KDE architecture diagram

Sebastian Kügler sebas at kde.org
Fri Jun 8 13:24:36 UTC 2012


On Friday, June 08, 2012 12:35:46 Martin Klapetek wrote:
> On Fri, Jun 8, 2012 at 12:01 PM, Sebastian Kügler <sebas at kde.org> wrote:
> > Food for thought: How many Linux kernel developers do you know that try to
> > divide the Linux kernel in subprojects for servers, desktops, embedded
> > systems? Here, just like in Plasma, there are a few codepathes that differ
> > per
> > device, but the majority of the code is shared. The differences come from
> > how
> > you configure it for a given target device. That is conceptually the same
> > as
> > with Plasma we're building a system that you can configure for a wide
> > range of
> > target devices.
> 
> While I share your idea of Plasma Workspaces, I would imagine that
> different parts of the kernel are maintained/developed by different people.
> Sure, the core is the same, but the platform-specific stuff needs to be
> different (if only a little). So one needs to see the difference between
> core and the "workspace" in our Plasma case. In other words - if you add
> method to the core and make use of it in Active, it doesn't magically
> happen on desktop too. 

Some examples, to prove you're wrong in most cases:

- Plasmoids: can be used without any change on the desktop
- Functionality added in existing plasmoids (see above)
- bugfixes/performance improvements in libplasma: directly benefit all 
  "products" based on libplasma
- all the work happening on dataengines, scriptengines, bindings, scripting, 
  window manager integration -- all device agnostic
- QML Ports of existing functionality: Makes it even more device-agnostic
- Device specific plasmoids: Kickoff and taskbar for Plasma Desktop, Activity 
	switcher for Desktop and Active); for these, you're right, those are only a 
  handful, though, and should hardly be the base for a general statement

> Which I think might be on of the problems - seeing
> the Plasma team focusing on Active, bringing new features there while the
> desktop is...well, it's the same for the past 3 years. 
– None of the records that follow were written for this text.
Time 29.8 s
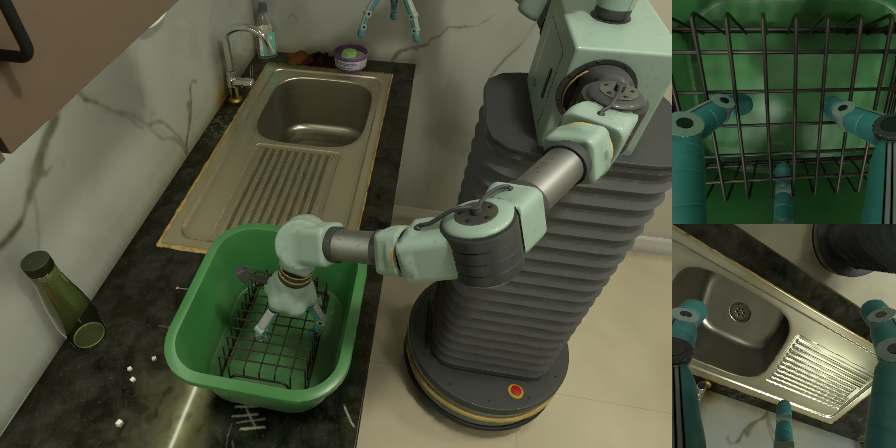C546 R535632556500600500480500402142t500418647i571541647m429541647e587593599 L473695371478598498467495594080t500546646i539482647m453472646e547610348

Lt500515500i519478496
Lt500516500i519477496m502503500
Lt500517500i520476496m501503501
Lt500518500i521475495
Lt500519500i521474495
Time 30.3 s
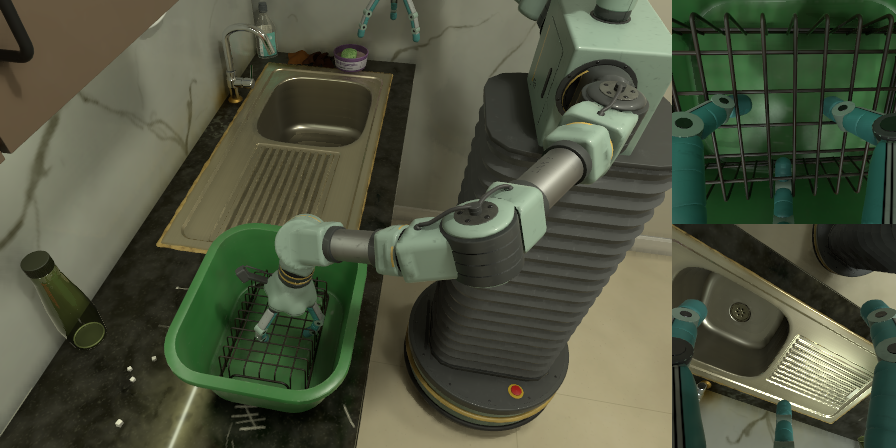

I don't think that's accurate. Actually, for the sake of an experiment: Take 
Plasma Desktop from KDE SC 4.3 and compare it to 4.9 (you'll get pretty much 3 
years of development).

One fact is that desktop users are rather adverse to change, so we have to be 
very conservative with user-visible changes. So yes, panel's still at the 
bottom, we still have taskbar, startmenu, system tray, etc. 
I don't think that is really related to this discussion (but can easily be 
confused with it).

> And just look at
> Facebook - they change stuff every 2 years or so. Now I'm not saying let's
> forget what we have and start over. Not at all. But we're quite stagnating.

I don't see how that's comparable, applicable, or even a good idea. Change 
should be driven by necessity, not by "well, it's been 2 years already...". 
That just gets us into trouble.

> And that's in my opinion, where we need the vision. Aaron's vision is
> great, but to me it sounds more like a general textbook "workspace vision".
> I personally think we need a more precise vision (we already do have
> organic uis, don't we?). For example - what's our vision for integrating
> social media in the shell/Plasma? What's our vision for integrating IM? And
> so on. Sure, there are teams doing these tasks, but we should imho have a
> common vision, or goal if you wish, clearly defined by the Workspace
> leaders. Those teams 

if those are separate teams, you'll get inconsistent results. They all need to 
be driven by the same vision. Otherwise, results will differ across devices, 
and it will make duplication of work easier (we want neither).

> then lookup to that vision and build stuff to reach
> it. To reach one great Workspace. Just like for Active - you have a vision
> of creating a touch-based interfaces (very simply speaking), so basically
> there's a vision of how you'd like Okular to behave in such environment.

Touch-based is not part of the vision, and never has been. It's an implication 
detail and we need to make things touch-friendly because otherwise their 
applicability is limited to only a part of the device spectrum. Note that we 
built widgets with touch-friendliness in mind years before "Active" was born.

> And I would like to have this precise vision for the rest of the Workspace,
> not just "to have scalable interfaces".

"scalable" comes closer to our vision, but in the end, it also derives from 
the device spectrum concept.

> Each and every team can do their own vision. But then there will be
> inconsistencies, different functionality etc. Just look at System Settings
> - common place for so many apps and yet each module looks different. And it
> looks bad in the final result. So I think there should be some well
> understood "lead", a way the Workspace should go. Which currently there's
> not. Or it's not well known.

You're making the right point here. We need supervision across subgroups, 
ideally, we'll work as one big team.

Understanding that is really at the heart of everything we do.